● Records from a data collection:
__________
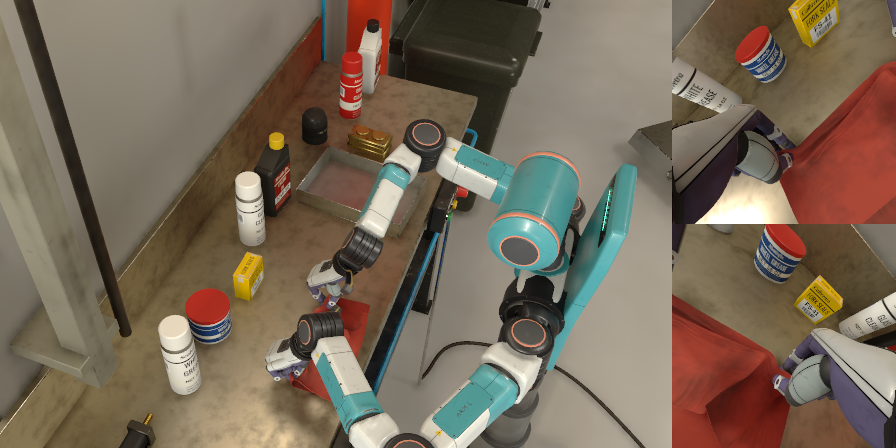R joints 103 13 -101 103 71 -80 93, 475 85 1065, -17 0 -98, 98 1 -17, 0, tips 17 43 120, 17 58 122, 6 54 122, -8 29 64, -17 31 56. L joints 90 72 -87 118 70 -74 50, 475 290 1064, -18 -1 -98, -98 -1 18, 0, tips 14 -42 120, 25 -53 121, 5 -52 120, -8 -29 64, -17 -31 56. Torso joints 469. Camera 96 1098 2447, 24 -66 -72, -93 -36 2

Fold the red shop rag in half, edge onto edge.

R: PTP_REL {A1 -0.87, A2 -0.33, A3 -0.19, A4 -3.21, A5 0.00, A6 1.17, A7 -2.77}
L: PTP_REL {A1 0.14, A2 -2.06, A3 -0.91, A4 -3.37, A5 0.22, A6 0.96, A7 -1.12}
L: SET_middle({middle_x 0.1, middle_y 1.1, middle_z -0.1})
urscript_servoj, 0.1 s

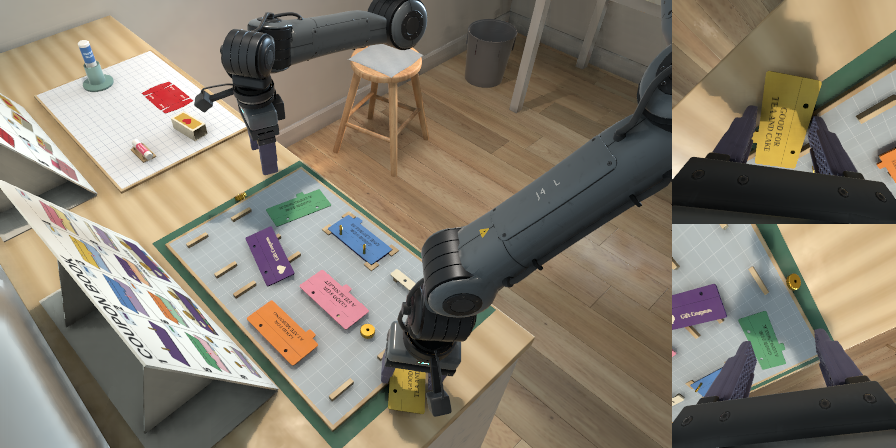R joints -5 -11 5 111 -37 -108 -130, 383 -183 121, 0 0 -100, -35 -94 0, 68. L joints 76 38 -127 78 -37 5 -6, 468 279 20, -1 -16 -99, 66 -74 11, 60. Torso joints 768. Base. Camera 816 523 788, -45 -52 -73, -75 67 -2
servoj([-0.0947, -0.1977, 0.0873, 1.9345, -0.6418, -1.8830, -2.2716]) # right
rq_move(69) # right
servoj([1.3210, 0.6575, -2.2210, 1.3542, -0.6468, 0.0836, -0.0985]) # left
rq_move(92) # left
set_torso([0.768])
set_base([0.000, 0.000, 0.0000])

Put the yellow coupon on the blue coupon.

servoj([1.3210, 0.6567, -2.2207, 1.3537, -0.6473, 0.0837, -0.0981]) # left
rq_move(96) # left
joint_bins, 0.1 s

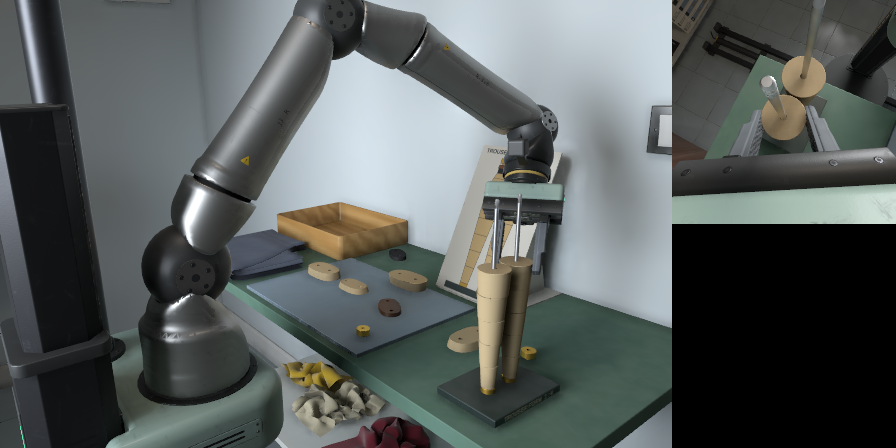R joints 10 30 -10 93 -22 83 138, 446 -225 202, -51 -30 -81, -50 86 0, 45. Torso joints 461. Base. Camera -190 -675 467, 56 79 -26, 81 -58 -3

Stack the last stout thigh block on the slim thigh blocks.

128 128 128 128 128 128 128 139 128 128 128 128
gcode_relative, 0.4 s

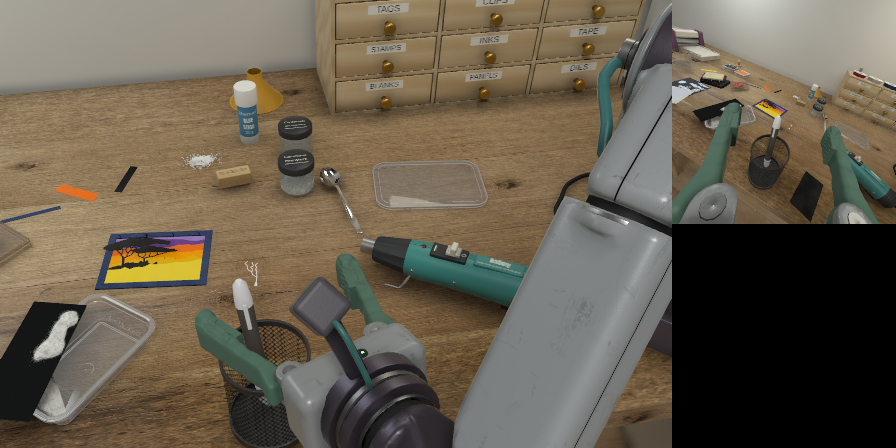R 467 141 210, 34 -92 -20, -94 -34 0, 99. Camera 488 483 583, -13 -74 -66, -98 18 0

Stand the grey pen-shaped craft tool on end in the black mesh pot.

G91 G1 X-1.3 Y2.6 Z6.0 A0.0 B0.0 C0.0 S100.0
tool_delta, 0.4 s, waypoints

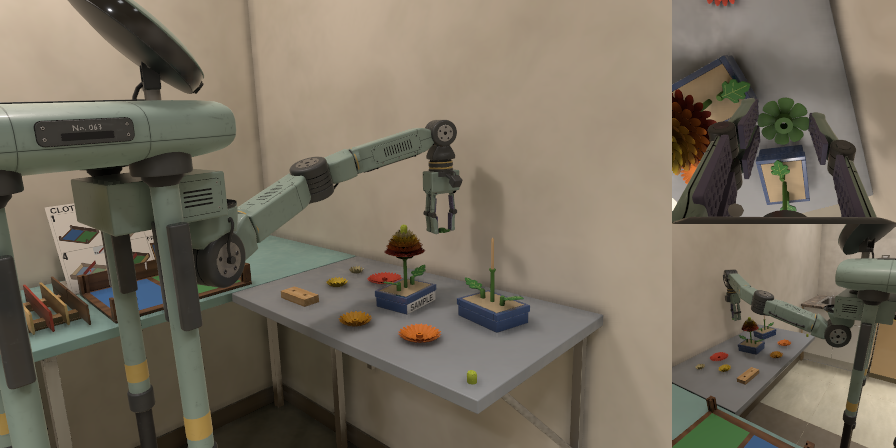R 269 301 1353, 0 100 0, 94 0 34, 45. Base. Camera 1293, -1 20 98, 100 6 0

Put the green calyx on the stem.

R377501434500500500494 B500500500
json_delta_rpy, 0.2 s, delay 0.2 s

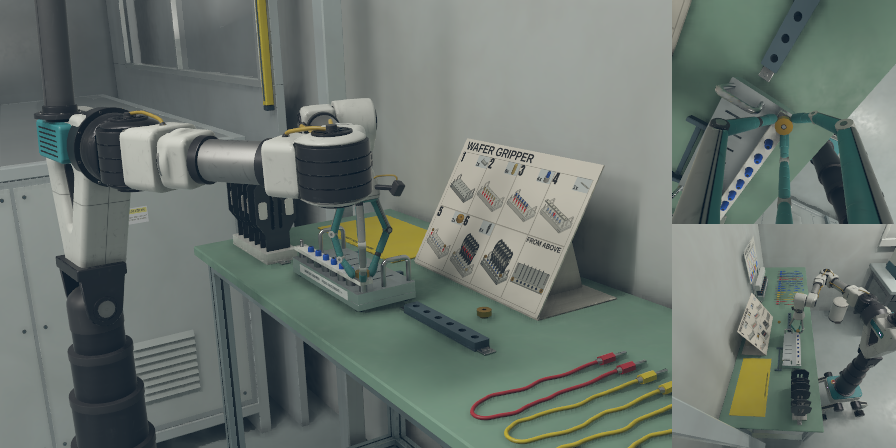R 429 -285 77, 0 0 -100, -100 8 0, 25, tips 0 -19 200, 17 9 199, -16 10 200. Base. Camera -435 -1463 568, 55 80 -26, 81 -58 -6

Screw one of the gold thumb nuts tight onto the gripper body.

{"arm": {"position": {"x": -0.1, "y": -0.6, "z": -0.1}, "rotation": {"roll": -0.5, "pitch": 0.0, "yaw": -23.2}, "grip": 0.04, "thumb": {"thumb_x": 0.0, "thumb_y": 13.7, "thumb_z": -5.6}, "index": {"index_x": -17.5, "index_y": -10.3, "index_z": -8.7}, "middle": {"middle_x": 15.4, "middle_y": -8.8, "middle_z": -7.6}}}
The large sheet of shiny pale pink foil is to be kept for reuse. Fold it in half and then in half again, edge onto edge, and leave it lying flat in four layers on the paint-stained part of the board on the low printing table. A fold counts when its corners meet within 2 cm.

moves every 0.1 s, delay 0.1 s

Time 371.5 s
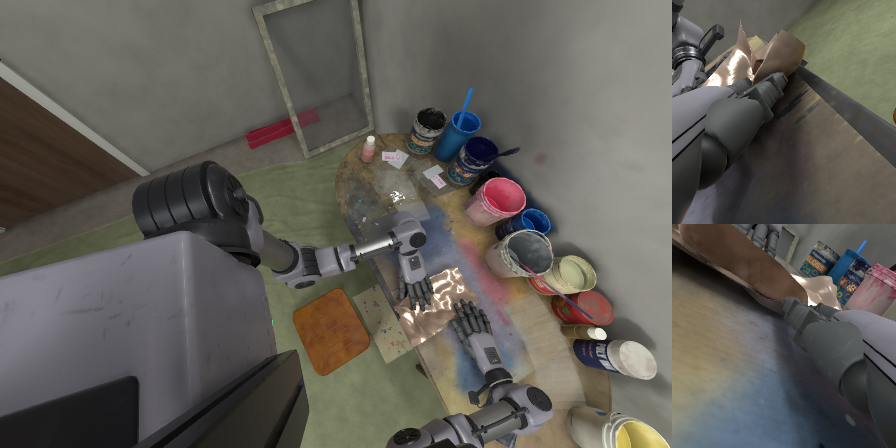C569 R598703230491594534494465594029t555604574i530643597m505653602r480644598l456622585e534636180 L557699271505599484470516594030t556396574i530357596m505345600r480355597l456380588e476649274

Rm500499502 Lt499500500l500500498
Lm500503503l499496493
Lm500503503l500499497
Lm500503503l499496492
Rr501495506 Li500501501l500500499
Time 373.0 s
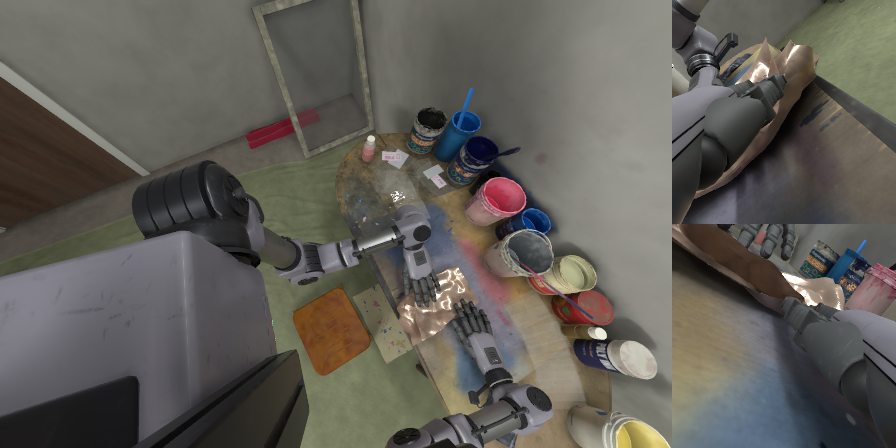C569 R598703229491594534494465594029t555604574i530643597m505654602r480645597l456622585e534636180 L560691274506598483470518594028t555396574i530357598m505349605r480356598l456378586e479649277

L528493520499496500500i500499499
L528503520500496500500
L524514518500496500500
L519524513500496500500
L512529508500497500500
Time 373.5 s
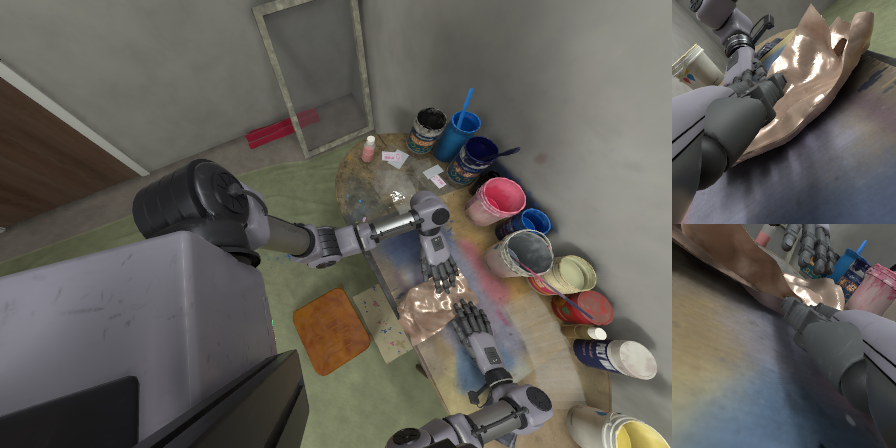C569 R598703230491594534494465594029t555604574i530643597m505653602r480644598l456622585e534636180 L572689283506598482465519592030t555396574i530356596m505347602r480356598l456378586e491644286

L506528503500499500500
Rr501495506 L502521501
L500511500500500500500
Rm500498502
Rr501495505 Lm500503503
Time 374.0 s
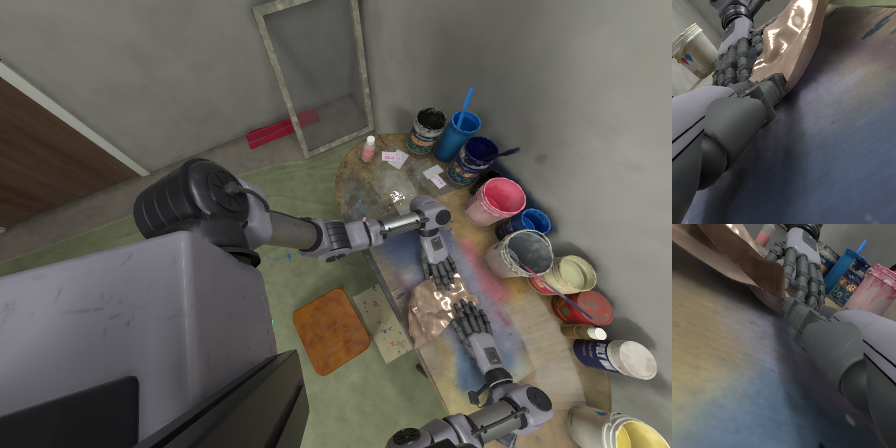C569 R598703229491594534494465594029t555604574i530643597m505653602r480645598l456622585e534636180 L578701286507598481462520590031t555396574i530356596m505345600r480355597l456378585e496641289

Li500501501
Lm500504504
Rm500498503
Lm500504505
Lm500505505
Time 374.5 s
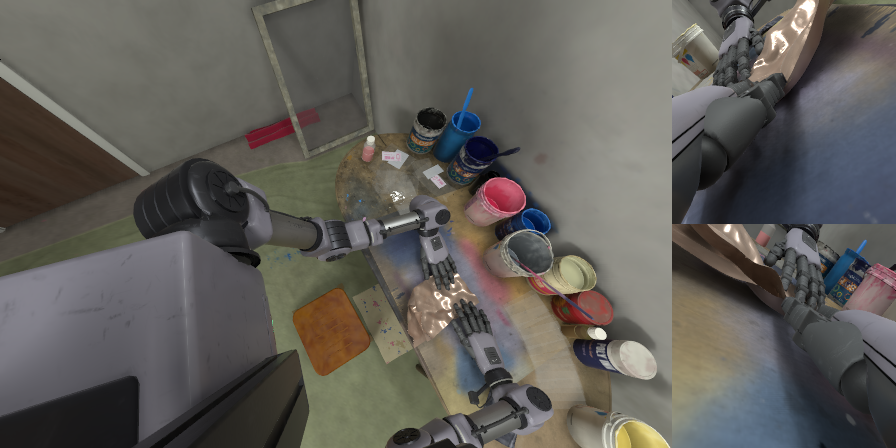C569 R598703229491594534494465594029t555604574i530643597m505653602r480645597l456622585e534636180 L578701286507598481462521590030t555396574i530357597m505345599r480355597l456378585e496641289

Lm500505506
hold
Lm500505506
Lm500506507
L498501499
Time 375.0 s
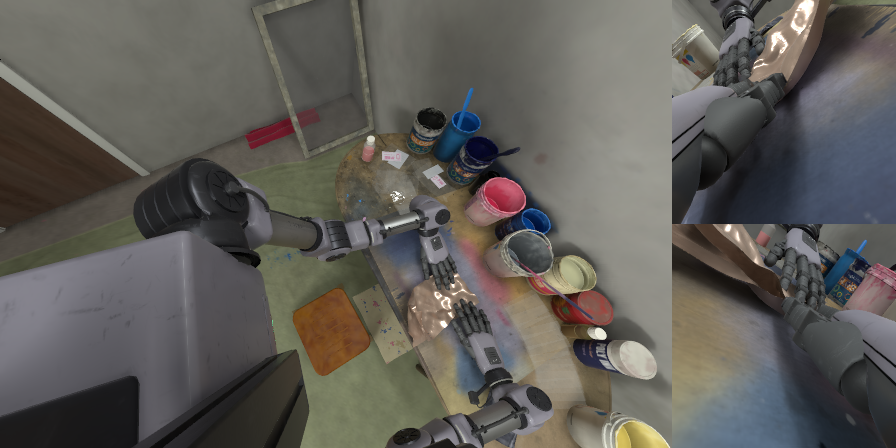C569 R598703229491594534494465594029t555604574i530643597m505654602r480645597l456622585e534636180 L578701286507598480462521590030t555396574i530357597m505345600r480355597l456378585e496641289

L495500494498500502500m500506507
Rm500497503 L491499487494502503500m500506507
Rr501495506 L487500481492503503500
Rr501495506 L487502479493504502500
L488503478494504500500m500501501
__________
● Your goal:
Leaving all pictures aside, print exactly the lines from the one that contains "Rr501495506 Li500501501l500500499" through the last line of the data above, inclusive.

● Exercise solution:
Rr501495506 Li500501501l500500499
Time 373.0 s
C569 R598703229491594534494465594029t555604574i530643597m505654602r480645597l456622585e534636180 L560691274506598483470518594028t555396574i530357598m505349605r480356598l456378586e479649277

L528493520499496500500i500499499
L528503520500496500500
L524514518500496500500
L519524513500496500500
L512529508500497500500
Time 373.5 s
C569 R598703230491594534494465594029t555604574i530643597m505653602r480644598l456622585e534636180 L572689283506598482465519592030t555396574i530356596m505347602r480356598l456378586e491644286

L506528503500499500500
Rr501495506 L502521501
L500511500500500500500
Rm500498502
Rr501495505 Lm500503503
Time 374.0 s
C569 R598703229491594534494465594029t555604574i530643597m505653602r480645598l456622585e534636180 L578701286507598481462520590031t555396574i530356596m505345600r480355597l456378585e496641289

Li500501501
Lm500504504
Rm500498503
Lm500504505
Lm500505505
Time 374.5 s
C569 R598703229491594534494465594029t555604574i530643597m505653602r480645597l456622585e534636180 L578701286507598481462521590030t555396574i530357597m505345599r480355597l456378585e496641289

Lm500505506
hold
Lm500505506
Lm500506507
L498501499
Time 375.0 s
C569 R598703229491594534494465594029t555604574i530643597m505654602r480645597l456622585e534636180 L578701286507598480462521590030t555396574i530357597m505345600r480355597l456378585e496641289

L495500494498500502500m500506507
Rm500497503 L491499487494502503500m500506507
Rr501495506 L487500481492503503500
Rr501495506 L487502479493504502500
L488503478494504500500m500501501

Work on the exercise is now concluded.